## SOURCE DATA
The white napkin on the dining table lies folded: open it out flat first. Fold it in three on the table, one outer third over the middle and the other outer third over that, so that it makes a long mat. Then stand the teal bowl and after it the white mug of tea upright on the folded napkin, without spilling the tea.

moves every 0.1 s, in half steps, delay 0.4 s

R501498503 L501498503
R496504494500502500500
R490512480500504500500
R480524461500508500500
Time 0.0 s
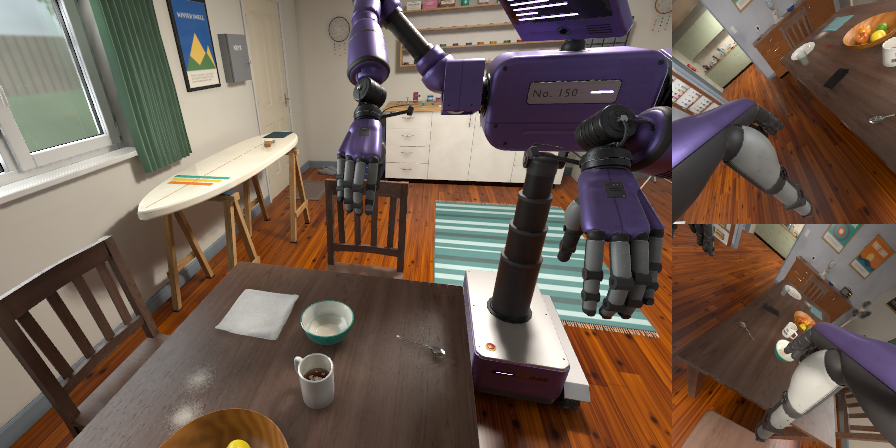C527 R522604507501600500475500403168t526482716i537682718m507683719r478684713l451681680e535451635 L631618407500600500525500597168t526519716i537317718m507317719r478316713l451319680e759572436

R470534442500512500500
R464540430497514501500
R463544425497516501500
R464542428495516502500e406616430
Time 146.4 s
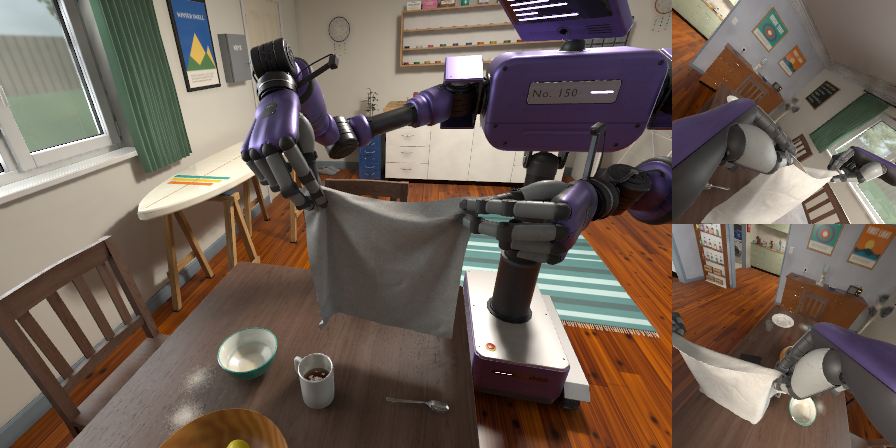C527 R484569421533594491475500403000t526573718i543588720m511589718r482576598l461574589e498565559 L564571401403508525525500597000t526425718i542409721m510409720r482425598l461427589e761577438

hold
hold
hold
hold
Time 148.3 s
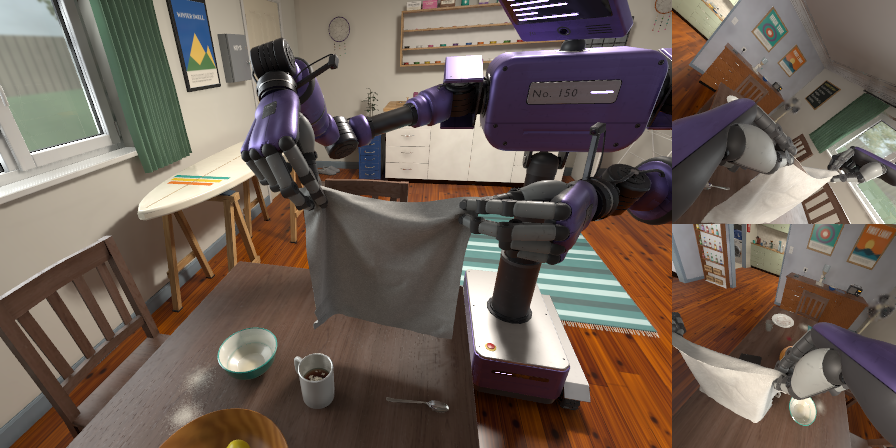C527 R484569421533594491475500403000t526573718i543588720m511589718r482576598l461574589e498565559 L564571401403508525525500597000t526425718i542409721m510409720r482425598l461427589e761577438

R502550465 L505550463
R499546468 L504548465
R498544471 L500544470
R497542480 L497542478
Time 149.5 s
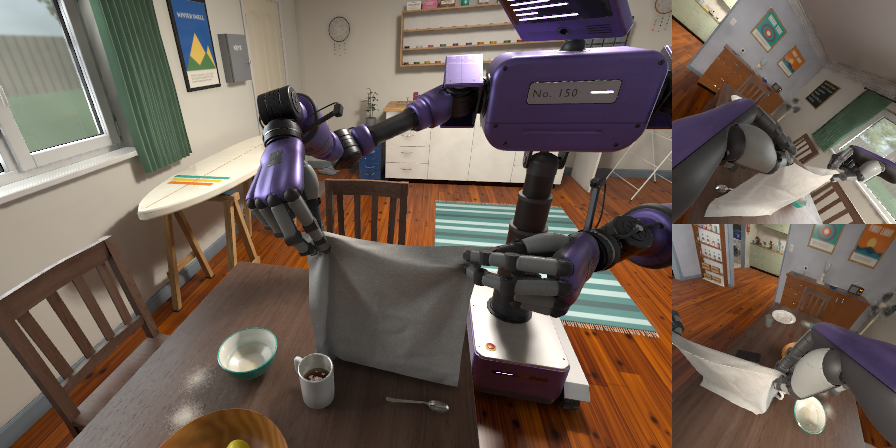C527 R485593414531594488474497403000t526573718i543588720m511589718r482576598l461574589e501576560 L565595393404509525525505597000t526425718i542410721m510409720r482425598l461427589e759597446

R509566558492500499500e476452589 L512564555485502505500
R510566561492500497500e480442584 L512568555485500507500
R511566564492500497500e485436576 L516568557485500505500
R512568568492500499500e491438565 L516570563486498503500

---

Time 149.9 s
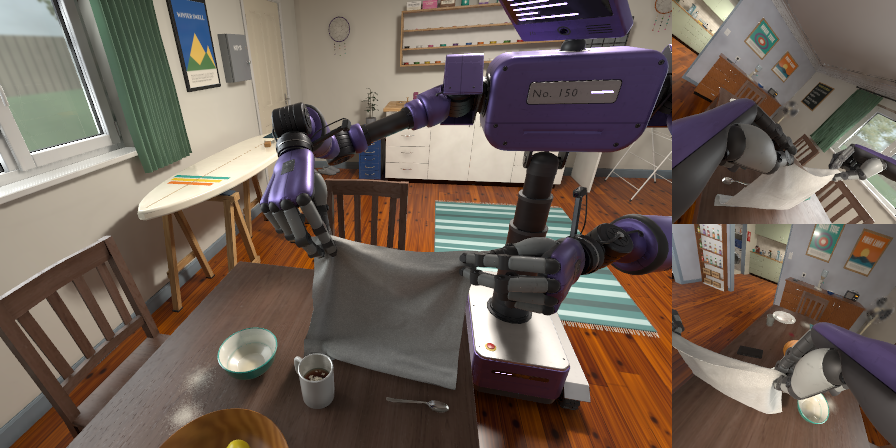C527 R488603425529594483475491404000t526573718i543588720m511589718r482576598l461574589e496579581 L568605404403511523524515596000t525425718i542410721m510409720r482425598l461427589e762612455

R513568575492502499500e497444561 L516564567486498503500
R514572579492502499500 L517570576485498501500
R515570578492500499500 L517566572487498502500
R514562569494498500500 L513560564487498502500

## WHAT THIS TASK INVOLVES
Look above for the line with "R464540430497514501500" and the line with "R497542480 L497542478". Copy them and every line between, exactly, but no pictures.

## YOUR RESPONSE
R464540430497514501500
R463544425497516501500
R464542428495516502500e406616430
Time 146.4 s
C527 R484569421533594491475500403000t526573718i543588720m511589718r482576598l461574589e498565559 L564571401403508525525500597000t526425718i542409721m510409720r482425598l461427589e761577438

hold
hold
hold
hold
Time 148.3 s
C527 R484569421533594491475500403000t526573718i543588720m511589718r482576598l461574589e498565559 L564571401403508525525500597000t526425718i542409721m510409720r482425598l461427589e761577438

R502550465 L505550463
R499546468 L504548465
R498544471 L500544470
R497542480 L497542478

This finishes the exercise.